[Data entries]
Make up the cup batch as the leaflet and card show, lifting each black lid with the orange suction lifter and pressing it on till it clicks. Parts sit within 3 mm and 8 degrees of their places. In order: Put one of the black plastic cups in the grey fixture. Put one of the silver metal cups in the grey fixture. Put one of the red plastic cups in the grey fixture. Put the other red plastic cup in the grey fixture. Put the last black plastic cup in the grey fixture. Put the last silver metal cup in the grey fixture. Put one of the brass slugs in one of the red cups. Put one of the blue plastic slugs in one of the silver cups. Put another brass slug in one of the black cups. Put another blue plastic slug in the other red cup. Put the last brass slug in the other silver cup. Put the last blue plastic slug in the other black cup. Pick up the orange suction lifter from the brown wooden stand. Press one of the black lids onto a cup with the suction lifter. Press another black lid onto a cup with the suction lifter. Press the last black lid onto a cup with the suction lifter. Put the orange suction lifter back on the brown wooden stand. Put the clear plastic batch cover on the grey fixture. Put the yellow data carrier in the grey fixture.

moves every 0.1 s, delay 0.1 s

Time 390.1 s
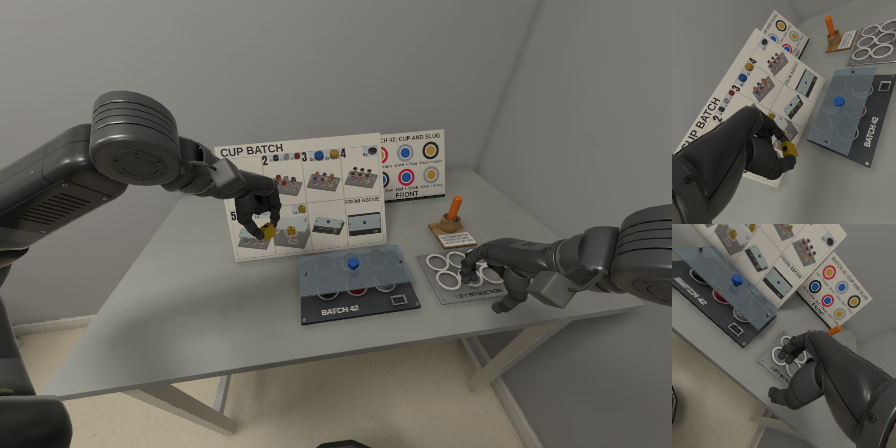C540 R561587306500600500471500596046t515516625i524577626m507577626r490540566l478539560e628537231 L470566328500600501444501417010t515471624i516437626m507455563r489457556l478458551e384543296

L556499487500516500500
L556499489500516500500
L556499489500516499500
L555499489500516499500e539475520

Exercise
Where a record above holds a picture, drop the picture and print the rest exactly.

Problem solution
Make up the cup batch as the leaflet and card show, lifting each black lid with the orange suction lifter and pressing it on till it clicks. Parts sit within 3 mm and 8 degrees of their places. In order: Put one of the black plastic cups in the grey fixture. Put one of the silver metal cups in the grey fixture. Put one of the red plastic cups in the grey fixture. Put the other red plastic cup in the grey fixture. Put the last black plastic cup in the grey fixture. Put the last silver metal cup in the grey fixture. Put one of the brass slugs in one of the red cups. Put one of the blue plastic slugs in one of the silver cups. Put another brass slug in one of the black cups. Put another blue plastic slug in the other red cup. Put the last brass slug in the other silver cup. Put the last blue plastic slug in the other black cup. Pick up the orange suction lifter from the brown wooden stand. Press one of the black lids onto a cup with the suction lifter. Press another black lid onto a cup with the suction lifter. Press the last black lid onto a cup with the suction lifter. Put the orange suction lifter back on the brown wooden stand. Put the clear plastic batch cover on the grey fixture. Put the yellow data carrier in the grey fixture.

moves every 0.1 s, delay 0.1 s

Time 390.1 s
C540 R561587306500600500471500596046t515516625i524577626m507577626r490540566l478539560e628537231 L470566328500600501444501417010t515471624i516437626m507455563r489457556l478458551e384543296

L556499487500516500500
L556499489500516500500
L556499489500516499500
L555499489500516499500e539475520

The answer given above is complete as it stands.